Andy ist ein zur Feier des Abends in die Familie vermittelter Seemann von den Philippinen, erfährt man später. Da ist der Familienvater und alte Seebär bereits tot, erschossen liegt er im Keller. Ermittlerin Selb strahlt vor Glück, weil sie die neue 3D-Kamera ausprobieren kann. Die neue, coole Gerichtsmedizinerin stellt sich vor, ist die bekannte Ex-Rocksängerin Helen Schneider und macht aus dem coolen Duo ein cooles Trio. Man redet ausschließlich über die Arbeit und die nützliche 3D-Kamera. Wenn die Ermittlerinnen träumen, stellen sie sich vor, wie der Mord geschehen sein könnte.

Nachher feiert Selb eine Weihnachtsparty im Seemannsheim, spielt schlecht, aber glücklich Billard, tanzt, singt, trinkt und hat am nächsten Tag keinen Kater. Unfassbar. Auch recherchiert sie beim Feiern, so dass der Zeitverlust minimal ist. Die Handlung reicht von Heiligabend bis in den Zweiten Weihnachtstag hinein, an dem auch Selbs und Moormanns Kollegen allmählich wieder auftauchen. Genug Familie gehabt. Im Zuge einer Verfolgungsjagd kommt es zum klassischen Gerempel mit Gruppen von Weihnachtsmännern.

Wie im schönsten englischen Krimi ist bald klar, dass die Person, die geschossen hat, schon im Haus gewesen sein muss. Die Familie ist auch sehr interessant – Moormann, wenig feinfühlig: wer denn nun wer sei –, sie wirkt individuell und doch prototypisch. Man macht sich Vorwürfe, um sich eine Minute später schluchzend in den Armen zu liegen, Familie eben.

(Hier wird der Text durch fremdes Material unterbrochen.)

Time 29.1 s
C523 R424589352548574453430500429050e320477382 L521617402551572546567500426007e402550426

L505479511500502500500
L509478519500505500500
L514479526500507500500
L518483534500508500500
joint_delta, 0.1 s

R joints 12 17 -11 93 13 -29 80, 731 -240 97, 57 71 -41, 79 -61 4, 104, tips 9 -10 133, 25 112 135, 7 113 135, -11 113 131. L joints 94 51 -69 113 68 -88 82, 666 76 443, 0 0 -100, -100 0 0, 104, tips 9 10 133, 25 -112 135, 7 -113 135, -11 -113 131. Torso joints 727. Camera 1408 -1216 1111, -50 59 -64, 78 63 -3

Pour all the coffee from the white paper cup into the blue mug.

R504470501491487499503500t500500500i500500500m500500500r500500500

Der kriminalistischen Handlung fehlt die letzte Raffinesse zu etwas ganz Großem. Wäre man wie Sherlock Holmes deduktiver der naheliegenden und auch vielfach gestellten Frage nachgegangen, wie es möglich sein sollte, dass der Schuss überhört wurde, wäre der Tatort nach 30 Minuten um gewesen. So bleibt aber mehr Zeit, eine letztlich unendlich traurige, ja, tragische Geschichte allmählich auseinanderzufalten.